Every other chapter assumes the client already knows the recipient’s user_id. It doesn’t — the user only knows phone numbers. So before any messaging works, the app has to translate “the 200 phone numbers in my address book” into “the subset of those who are on WhatsApp, and their internal user IDs.” That’s contact sync.
Architecture
flowchart TD
Client(["Client"])
Dir["User Directory
(Fargate)"]
Store[("Directory Store
(DynamoDB)
PK phone_hash
attr user_id")]
Client -->|"① POST hashed numbers"| Dir
Dir -->|"② batch lookup"| Store
Dir -->|"③ return user_ids
for matches"| Client
The flow
On install, and periodically afterwards (once a day is plenty), the client:
- Reads phone numbers from the OS address book.
- Hashes each one — SHA-256 over the E.164-normalised number.
- Batches them into a single request to the User Directory service.
The directory does a batched read against the Directory Store keyed by phone_hash. Numbers with a row come back as (phone_hash, user_id) pairs; numbers without a row are simply absent from the response. The client merges the result into a local cache keyed by raw phone number, so tapping “Alice” in the contact list resolves to her user_id instantly with no network round trip on the send path.
Why hash, and what it actually protects
Hashing isn’t real anonymisation — phone numbers come from a small, enumerable space (a few billion globally), so a server willing to spend the compute can reverse any hash by trying every number. What hashing does buy:
- Bystanders are protected. Hashes of numbers that don’t belong to any account are opaque to the server — it can’t easily tell whose number they are. People who’ve never installed the app don’t get their phone numbers harvested just because they’re in someone else’s contacts. With raw uploads, the server would learn every number in every address book it sees.
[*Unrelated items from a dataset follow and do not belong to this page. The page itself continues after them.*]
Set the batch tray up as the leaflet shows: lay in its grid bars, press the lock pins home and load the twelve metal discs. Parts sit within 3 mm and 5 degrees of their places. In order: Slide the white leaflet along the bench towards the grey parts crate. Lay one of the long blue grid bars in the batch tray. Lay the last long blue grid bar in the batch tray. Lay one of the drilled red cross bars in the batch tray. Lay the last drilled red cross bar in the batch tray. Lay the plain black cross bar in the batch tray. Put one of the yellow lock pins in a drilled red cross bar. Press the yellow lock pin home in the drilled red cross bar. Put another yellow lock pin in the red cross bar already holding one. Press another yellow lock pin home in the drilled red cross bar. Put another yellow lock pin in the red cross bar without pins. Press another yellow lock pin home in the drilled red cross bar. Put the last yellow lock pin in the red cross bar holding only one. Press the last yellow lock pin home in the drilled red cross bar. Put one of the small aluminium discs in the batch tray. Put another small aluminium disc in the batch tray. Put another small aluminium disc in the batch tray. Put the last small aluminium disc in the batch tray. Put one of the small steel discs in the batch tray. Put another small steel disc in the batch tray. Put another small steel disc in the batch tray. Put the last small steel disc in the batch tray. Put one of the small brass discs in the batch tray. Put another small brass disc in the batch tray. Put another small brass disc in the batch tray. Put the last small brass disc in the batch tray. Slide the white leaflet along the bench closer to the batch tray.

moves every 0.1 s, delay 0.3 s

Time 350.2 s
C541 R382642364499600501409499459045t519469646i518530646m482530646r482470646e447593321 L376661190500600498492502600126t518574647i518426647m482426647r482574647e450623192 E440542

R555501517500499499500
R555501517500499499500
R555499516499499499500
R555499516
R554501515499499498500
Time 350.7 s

- No plaintext address book on disk. A leaked database dump doesn’t immediately give attackers a human-readable list of who knows whom.
The privacy posture is “minimum needed to do the matching,” not “uncrackable.”
Storage
DynamoDB, partition key phone_hash, single attribute user_id. The access pattern is point-lookup by hash and that’s it — no scans, no range reads, no secondary indexes needed. A new user being added means one row insert at signup; a user deleting their account means one row delete. Read volume is the dominant cost: every install and every periodic refresh fires a batch read containing hundreds of items.
A relational database buys nothing here. There are no joins, no transactions, no secondary access patterns — just a billions-of-rows hash table where every read is WHERE phone_hash = ?. To handle the scale, a relational engine would need manual sharding by phone_hash, which is exactly what DynamoDB does for you. Pick the database whose shape matches the workload.
The directory service is stateless and runs on Fargate — it’s just a fan-out over a batched key-value lookup with a thin layer of rate limiting per user.
What this enables
With the cache populated, the rest of the system can treat the recipient’s user_id as known. Chapter 4 (sending) drops that user_id straight into the SEND frame; chapter 9 (groups) lets users build a group by picking from the same cached contacts. None of the messaging chapters need to talk to the directory on the hot path.